The overall signal at the radio receiver is a summation of the variety of signals being received. As they all have different path lengths, the signals will add and subtract from the total dependent upon their relative phases.

At times there will be changes in the relative path lengths. This could result from either the radio transmitter or receiver moving, or any of the objects that provides a reflective surface moving. This will result in the phases of the signals arriving at the receiver changing, and in turn this will result in the signal strength varying as a result of the different way in which the signals will sum together. It is this that causes the fading that is present on many signals.

Selective and flat fading

Multipath fading can affect radio communications channels in two main ways. This can given the way in which the effects of the multipath fading are mitigated.

  1. Flat fading:   This form of multipath fading affects all the frequencies across a given channel either equally or almost equally. When flat multipath fading is experienced, the signal will just change in amplitude, rising and falling over a period of time, or with movement from one position to another.

  2. Selective fading:   Selective fading occurs when the multipath fading affects different frequencies across the channel to different degrees. It will mean that the phases and amplitudes of the signal will vary across the channel. Sometimes relatively deep nulls may be experienced, and this can give rise to some reception problems. Simply maintaining the overall amplitude of the received signal will not overcome the effects of selective fading, and some form of equalization may be needed. Some digital signal formats, e.g. OFDM are able to spread the data over a wide channel so that only a portion of the data is lost by any nulls. This can be reconstituted using forward error correction techniques and in this way it can mitigate the effects of selective multipath fading.

    Selective multipath fading occurs because even though the path length will be change by the same physical length (e.g. the same number of metres, yards, miles, etc) this represents a different proportion of a wavelength.
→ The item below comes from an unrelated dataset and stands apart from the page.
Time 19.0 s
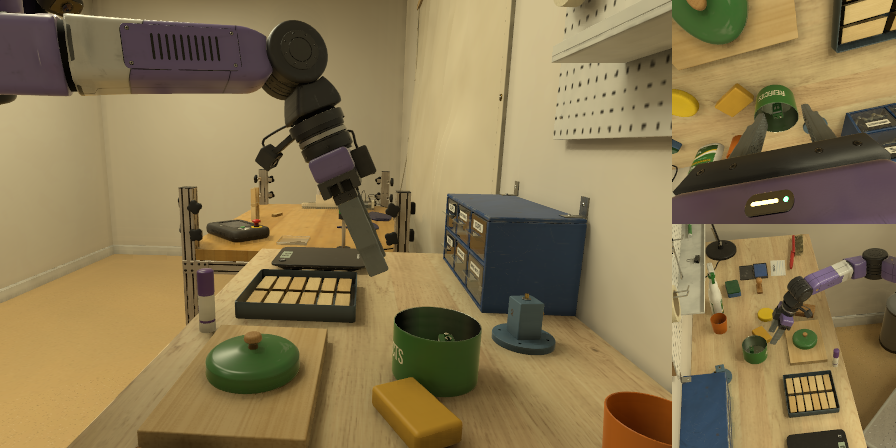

Accordingly the phase will change across the bandwidth used.

    Selective fading can occur over many frequencies. It can often be noticed when medium wave broadcast stations are received in the evening via ground wave and skywave. The phases of the signals received via the two means of propagation change with time and this causes the overall received signal to change. As the multipath fading is very dependent on path length, it is found that it affects the frequencies over even the bandwidth of an AM broadcast signal to be affected differently and distortion results.

    Selective multipath fading is also experienced at higher frequencies, and with high data rate signals becoming commonplace wider bandwidths are needed. As a result nulls and peaks may occur across the bandwidth of a single signal.

Cellular multipath fading

Cellular telecommunications is subject to multipath fading. There are a variety of reasons for this. The first is that the mobile station or user is likely to be moving, and as a result the path lengths of all the signals being received are changing. The second is that many objects around may also be moving. Automobiles and even people will cause reflections that will have a significant effect on the received signal. Accordingly multipath fading has a major bearing on cellular telecommunications.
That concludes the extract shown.